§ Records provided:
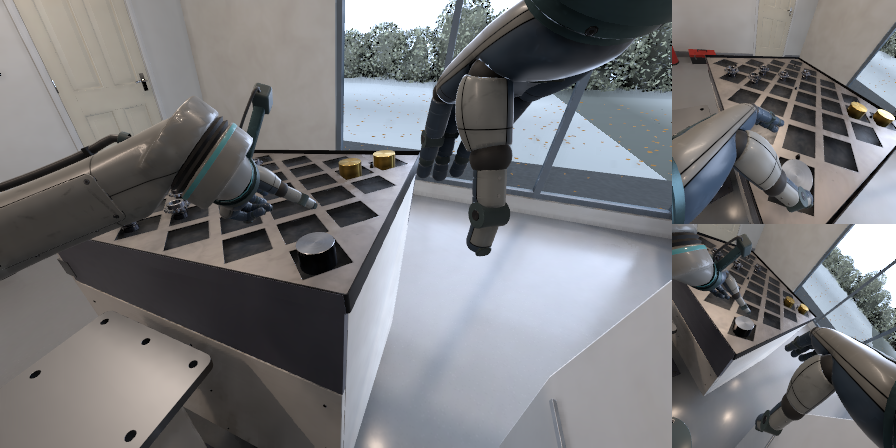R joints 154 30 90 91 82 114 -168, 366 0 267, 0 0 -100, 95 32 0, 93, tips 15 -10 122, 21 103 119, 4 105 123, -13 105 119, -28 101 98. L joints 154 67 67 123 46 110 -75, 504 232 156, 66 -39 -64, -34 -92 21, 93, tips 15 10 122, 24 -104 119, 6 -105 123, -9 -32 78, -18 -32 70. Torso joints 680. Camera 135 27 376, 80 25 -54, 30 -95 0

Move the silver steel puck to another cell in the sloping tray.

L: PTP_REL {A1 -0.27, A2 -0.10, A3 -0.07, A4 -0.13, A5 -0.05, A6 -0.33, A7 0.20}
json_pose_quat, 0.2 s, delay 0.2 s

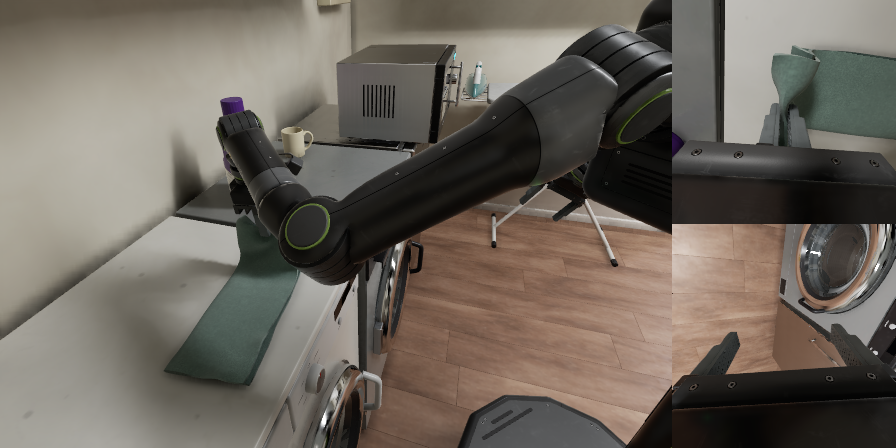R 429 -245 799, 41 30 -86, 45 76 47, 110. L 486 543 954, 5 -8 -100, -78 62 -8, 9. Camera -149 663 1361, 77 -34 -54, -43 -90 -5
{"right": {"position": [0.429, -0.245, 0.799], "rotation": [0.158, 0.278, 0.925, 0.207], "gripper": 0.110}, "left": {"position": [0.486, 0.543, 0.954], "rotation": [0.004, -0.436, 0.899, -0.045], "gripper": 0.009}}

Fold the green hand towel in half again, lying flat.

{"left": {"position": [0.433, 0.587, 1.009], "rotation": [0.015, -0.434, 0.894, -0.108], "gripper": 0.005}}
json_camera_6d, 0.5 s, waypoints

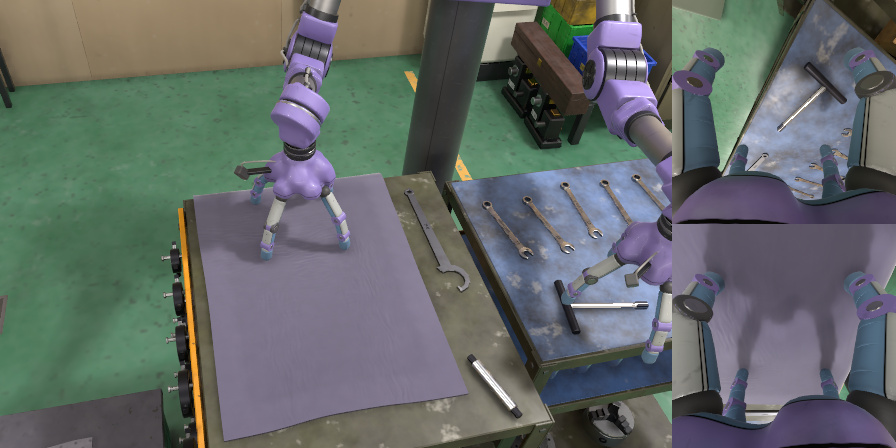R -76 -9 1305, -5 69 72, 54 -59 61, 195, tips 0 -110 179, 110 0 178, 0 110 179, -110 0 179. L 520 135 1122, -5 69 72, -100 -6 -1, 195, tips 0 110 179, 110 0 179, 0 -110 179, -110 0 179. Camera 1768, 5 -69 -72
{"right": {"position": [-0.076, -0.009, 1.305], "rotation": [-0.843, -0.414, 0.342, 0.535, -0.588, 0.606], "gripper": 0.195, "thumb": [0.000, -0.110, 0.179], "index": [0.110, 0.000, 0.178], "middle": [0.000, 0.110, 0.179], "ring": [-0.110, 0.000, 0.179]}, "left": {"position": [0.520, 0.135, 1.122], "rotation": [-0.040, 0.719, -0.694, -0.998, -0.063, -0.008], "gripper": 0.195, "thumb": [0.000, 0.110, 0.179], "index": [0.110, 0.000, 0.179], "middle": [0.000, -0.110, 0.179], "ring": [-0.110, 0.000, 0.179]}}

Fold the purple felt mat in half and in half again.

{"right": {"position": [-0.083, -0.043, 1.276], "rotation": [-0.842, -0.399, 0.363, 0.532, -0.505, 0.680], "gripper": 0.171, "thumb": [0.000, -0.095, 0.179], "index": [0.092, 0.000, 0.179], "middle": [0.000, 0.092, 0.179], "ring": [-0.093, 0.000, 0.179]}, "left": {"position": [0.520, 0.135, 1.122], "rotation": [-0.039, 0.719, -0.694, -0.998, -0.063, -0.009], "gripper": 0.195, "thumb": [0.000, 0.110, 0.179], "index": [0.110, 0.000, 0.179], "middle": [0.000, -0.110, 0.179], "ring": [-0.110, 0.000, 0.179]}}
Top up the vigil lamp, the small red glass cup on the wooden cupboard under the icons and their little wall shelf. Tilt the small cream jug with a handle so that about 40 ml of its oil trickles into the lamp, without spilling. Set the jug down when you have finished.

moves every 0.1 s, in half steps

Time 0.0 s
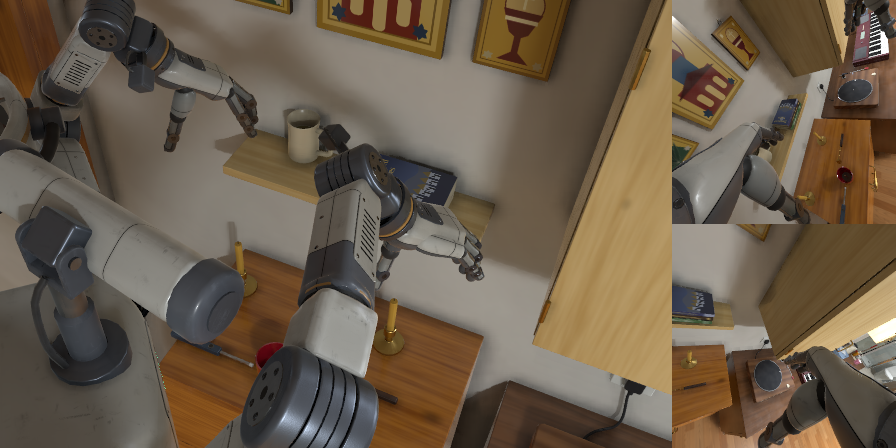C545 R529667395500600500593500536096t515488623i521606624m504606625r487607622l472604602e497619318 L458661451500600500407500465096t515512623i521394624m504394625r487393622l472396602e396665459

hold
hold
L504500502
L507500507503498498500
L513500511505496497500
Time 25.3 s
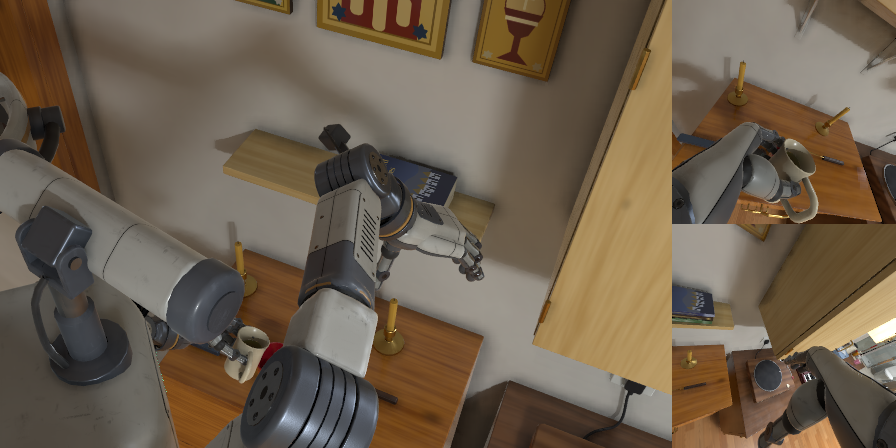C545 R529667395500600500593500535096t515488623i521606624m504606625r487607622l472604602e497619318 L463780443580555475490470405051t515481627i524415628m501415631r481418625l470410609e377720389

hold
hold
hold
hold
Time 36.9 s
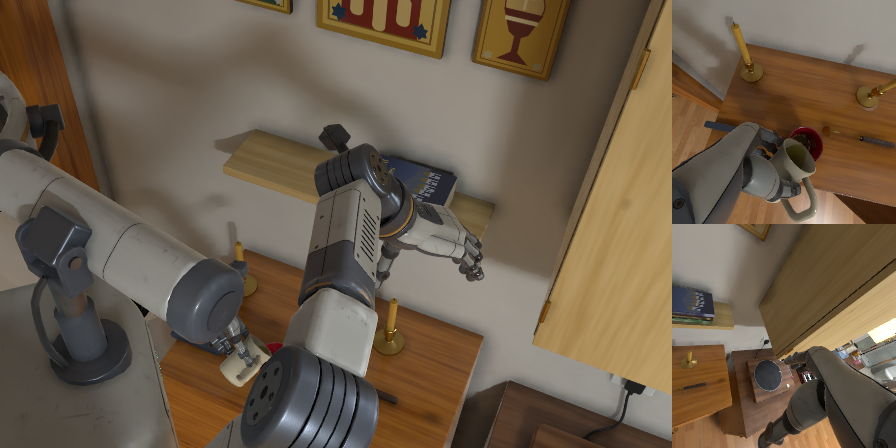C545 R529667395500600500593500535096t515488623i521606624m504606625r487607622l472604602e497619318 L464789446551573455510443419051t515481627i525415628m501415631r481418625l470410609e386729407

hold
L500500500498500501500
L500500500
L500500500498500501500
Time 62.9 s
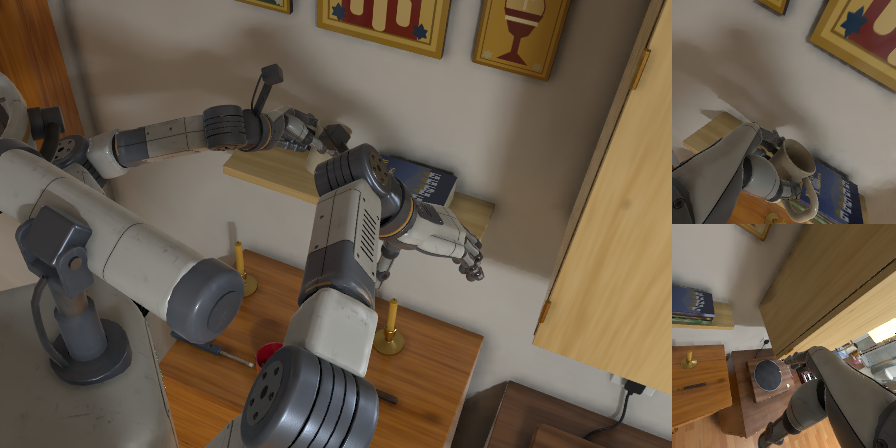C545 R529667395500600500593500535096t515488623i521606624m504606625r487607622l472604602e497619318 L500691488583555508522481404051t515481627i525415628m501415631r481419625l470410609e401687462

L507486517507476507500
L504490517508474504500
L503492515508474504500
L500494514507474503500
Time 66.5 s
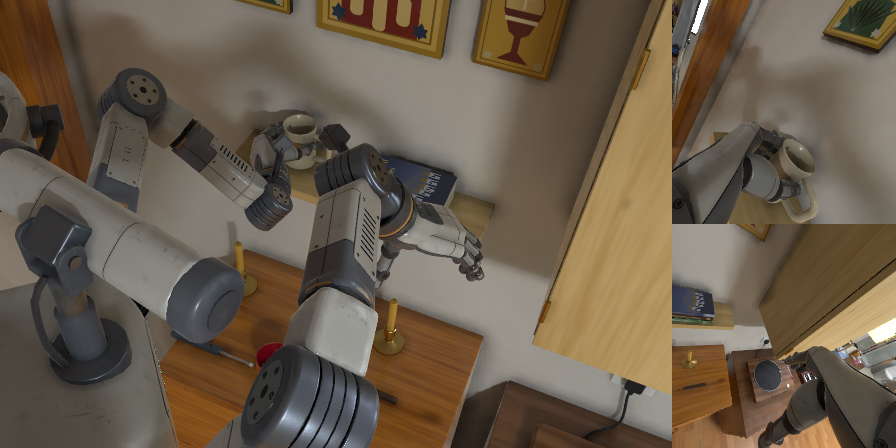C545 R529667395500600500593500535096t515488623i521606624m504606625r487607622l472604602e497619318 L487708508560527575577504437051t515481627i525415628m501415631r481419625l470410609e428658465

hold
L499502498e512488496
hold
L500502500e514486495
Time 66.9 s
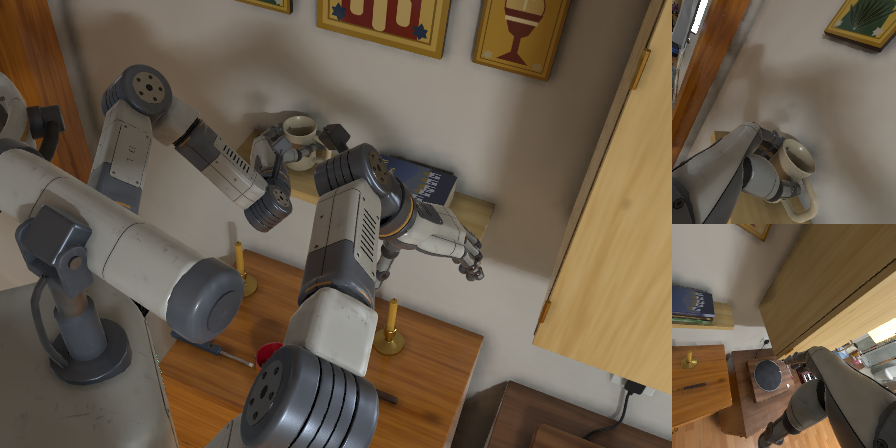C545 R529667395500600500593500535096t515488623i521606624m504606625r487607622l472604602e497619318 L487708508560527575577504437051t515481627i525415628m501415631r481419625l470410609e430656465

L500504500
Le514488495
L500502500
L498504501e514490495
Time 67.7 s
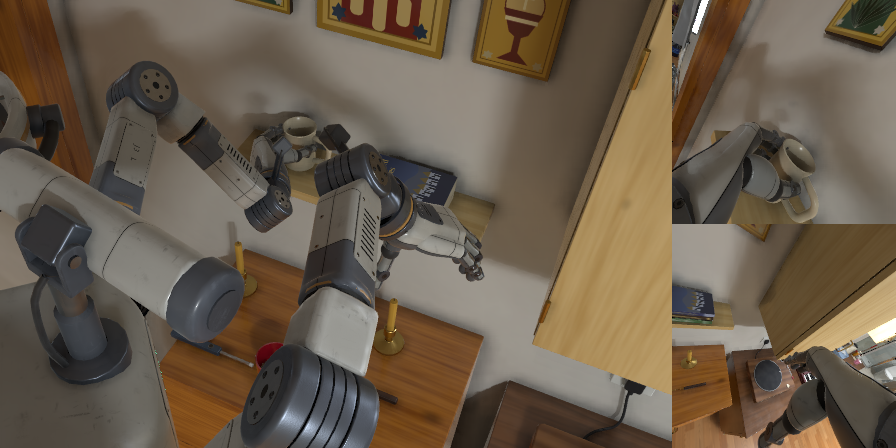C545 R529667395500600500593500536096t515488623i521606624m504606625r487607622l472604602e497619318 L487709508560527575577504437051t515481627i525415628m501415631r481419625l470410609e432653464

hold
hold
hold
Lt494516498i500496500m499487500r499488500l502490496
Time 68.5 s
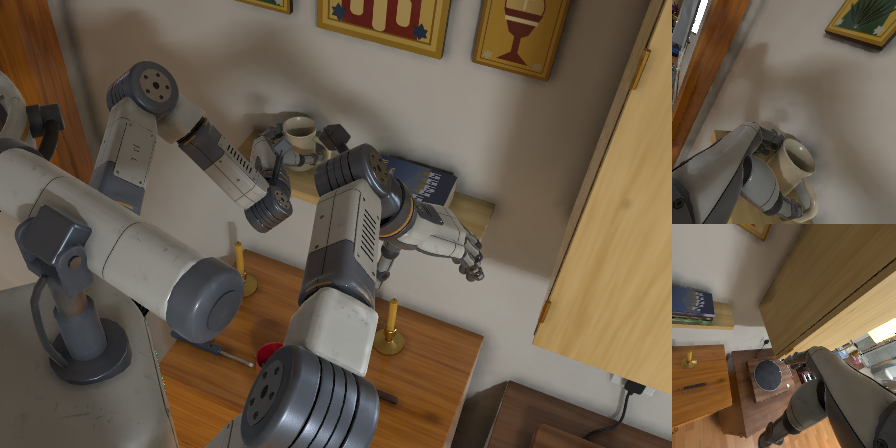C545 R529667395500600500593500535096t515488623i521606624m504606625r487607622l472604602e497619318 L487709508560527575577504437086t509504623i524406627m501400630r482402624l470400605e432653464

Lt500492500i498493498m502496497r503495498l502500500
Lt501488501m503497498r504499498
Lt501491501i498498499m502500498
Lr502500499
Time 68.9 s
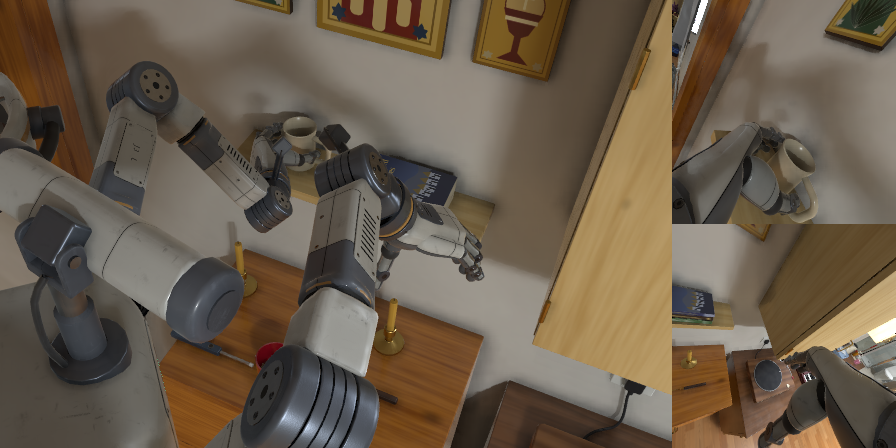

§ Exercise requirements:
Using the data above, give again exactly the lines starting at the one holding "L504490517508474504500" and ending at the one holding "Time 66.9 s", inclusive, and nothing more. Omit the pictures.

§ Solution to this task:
L504490517508474504500
L503492515508474504500
L500494514507474503500
Time 66.5 s
C545 R529667395500600500593500535096t515488623i521606624m504606625r487607622l472604602e497619318 L487708508560527575577504437051t515481627i525415628m501415631r481419625l470410609e428658465

hold
L499502498e512488496
hold
L500502500e514486495
Time 66.9 s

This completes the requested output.